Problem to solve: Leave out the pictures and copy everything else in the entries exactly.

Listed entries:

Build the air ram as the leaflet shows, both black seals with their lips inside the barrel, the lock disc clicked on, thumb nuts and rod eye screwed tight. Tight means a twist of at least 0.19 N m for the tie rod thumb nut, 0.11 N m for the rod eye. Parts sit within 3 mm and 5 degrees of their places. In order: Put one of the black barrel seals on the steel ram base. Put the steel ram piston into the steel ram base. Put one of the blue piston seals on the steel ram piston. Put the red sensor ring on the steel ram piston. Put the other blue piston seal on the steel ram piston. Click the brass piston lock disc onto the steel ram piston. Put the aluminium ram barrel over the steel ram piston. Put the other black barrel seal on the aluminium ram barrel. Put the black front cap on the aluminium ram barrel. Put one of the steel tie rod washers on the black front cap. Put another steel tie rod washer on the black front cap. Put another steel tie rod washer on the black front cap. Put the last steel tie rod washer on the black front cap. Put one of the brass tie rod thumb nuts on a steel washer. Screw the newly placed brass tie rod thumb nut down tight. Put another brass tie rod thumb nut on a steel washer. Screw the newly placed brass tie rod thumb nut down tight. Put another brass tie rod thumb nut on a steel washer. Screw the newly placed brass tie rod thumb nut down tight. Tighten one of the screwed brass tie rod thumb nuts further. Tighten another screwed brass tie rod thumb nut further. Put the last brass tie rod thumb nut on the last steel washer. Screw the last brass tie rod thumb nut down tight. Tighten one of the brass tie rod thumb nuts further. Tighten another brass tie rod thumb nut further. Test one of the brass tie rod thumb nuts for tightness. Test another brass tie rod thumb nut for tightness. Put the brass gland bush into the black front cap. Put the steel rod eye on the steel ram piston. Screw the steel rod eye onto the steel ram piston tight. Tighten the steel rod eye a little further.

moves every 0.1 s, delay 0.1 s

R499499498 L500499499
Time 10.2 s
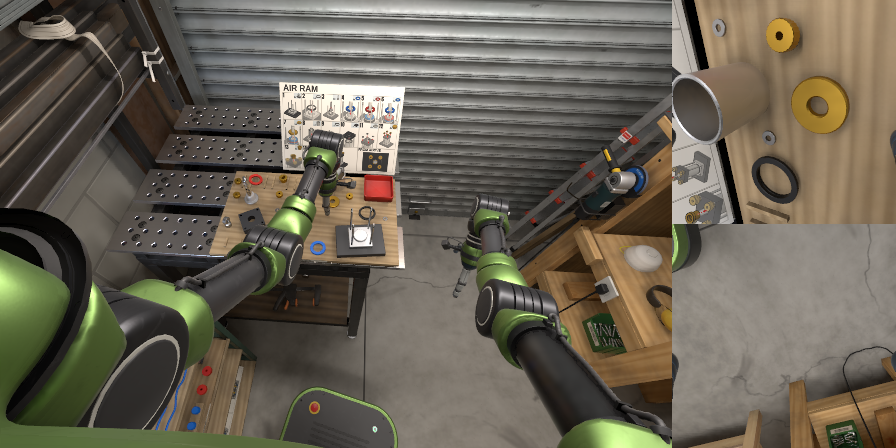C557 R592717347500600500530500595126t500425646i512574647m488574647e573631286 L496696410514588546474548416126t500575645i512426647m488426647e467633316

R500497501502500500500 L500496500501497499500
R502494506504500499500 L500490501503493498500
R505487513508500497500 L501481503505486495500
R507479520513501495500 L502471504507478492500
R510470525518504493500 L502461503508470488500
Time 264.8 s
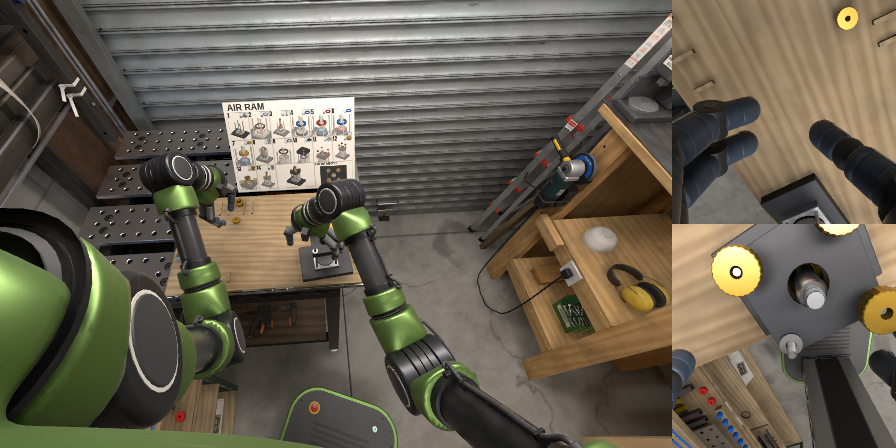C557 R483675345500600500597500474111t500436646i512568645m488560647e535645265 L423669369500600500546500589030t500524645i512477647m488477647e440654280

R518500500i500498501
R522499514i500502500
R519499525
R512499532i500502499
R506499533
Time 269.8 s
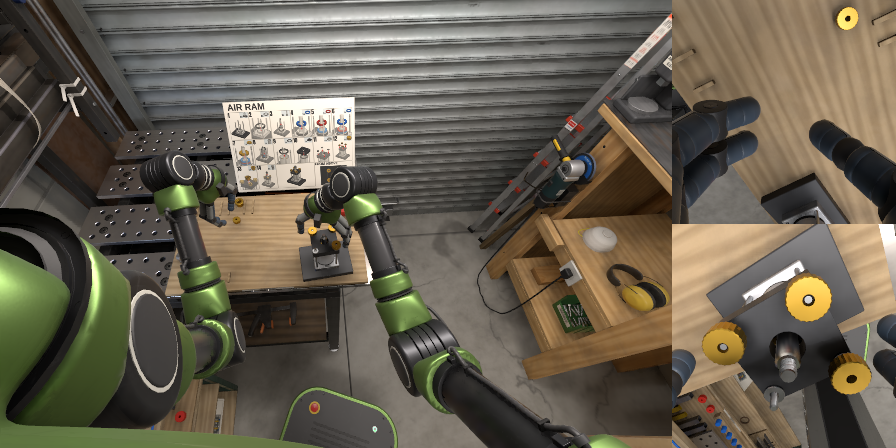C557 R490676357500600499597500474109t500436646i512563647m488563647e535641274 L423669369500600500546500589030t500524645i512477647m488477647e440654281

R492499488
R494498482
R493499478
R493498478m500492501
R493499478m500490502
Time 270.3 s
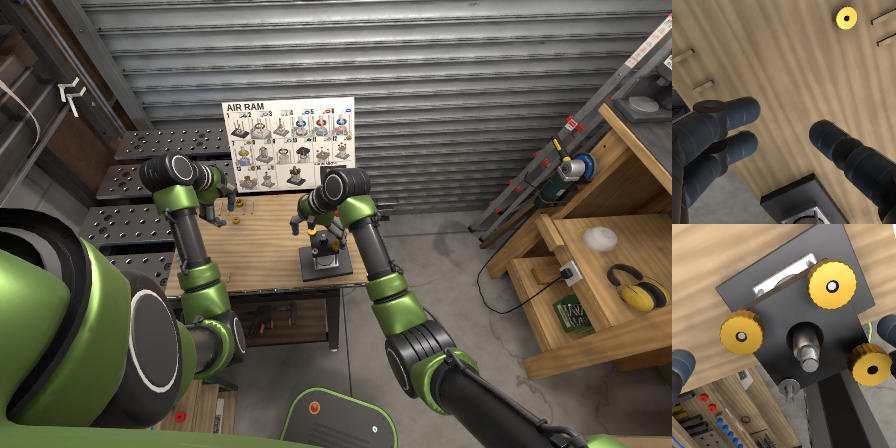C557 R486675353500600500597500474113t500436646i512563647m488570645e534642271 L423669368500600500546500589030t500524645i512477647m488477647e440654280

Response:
Build the air ram as the leaflet shows, both black seals with their lips inside the barrel, the lock disc clicked on, thumb nuts and rod eye screwed tight. Tight means a twist of at least 0.19 N m for the tie rod thumb nut, 0.11 N m for the rod eye. Parts sit within 3 mm and 5 degrees of their places. In order: Put one of the black barrel seals on the steel ram base. Put the steel ram piston into the steel ram base. Put one of the blue piston seals on the steel ram piston. Put the red sensor ring on the steel ram piston. Put the other blue piston seal on the steel ram piston. Click the brass piston lock disc onto the steel ram piston. Put the aluminium ram barrel over the steel ram piston. Put the other black barrel seal on the aluminium ram barrel. Put the black front cap on the aluminium ram barrel. Put one of the steel tie rod washers on the black front cap. Put another steel tie rod washer on the black front cap. Put another steel tie rod washer on the black front cap. Put the last steel tie rod washer on the black front cap. Put one of the brass tie rod thumb nuts on a steel washer. Screw the newly placed brass tie rod thumb nut down tight. Put another brass tie rod thumb nut on a steel washer. Screw the newly placed brass tie rod thumb nut down tight. Put another brass tie rod thumb nut on a steel washer. Screw the newly placed brass tie rod thumb nut down tight. Tighten one of the screwed brass tie rod thumb nuts further. Tighten another screwed brass tie rod thumb nut further. Put the last brass tie rod thumb nut on the last steel washer. Screw the last brass tie rod thumb nut down tight. Tighten one of the brass tie rod thumb nuts further. Tighten another brass tie rod thumb nut further. Test one of the brass tie rod thumb nuts for tightness. Test another brass tie rod thumb nut for tightness. Put the brass gland bush into the black front cap. Put the steel rod eye on the steel ram piston. Screw the steel rod eye onto the steel ram piston tight. Tighten the steel rod eye a little further.

moves every 0.1 s, delay 0.1 s

R499499498 L500499499
Time 10.2 s
C557 R592717347500600500530500595126t500425646i512574647m488574647e573631286 L496696410514588546474548416126t500575645i512426647m488426647e467633316

R500497501502500500500 L500496500501497499500
R502494506504500499500 L500490501503493498500
R505487513508500497500 L501481503505486495500
R507479520513501495500 L502471504507478492500
R510470525518504493500 L502461503508470488500
Time 264.8 s
C557 R483675345500600500597500474111t500436646i512568645m488560647e535645265 L423669369500600500546500589030t500524645i512477647m488477647e440654280

R518500500i500498501
R522499514i500502500
R519499525
R512499532i500502499
R506499533
Time 269.8 s
C557 R490676357500600499597500474109t500436646i512563647m488563647e535641274 L423669369500600500546500589030t500524645i512477647m488477647e440654281

R492499488
R494498482
R493499478
R493498478m500492501
R493499478m500490502
Time 270.3 s
C557 R486675353500600500597500474113t500436646i512563647m488570645e534642271 L423669368500600500546500589030t500524645i512477647m488477647e440654280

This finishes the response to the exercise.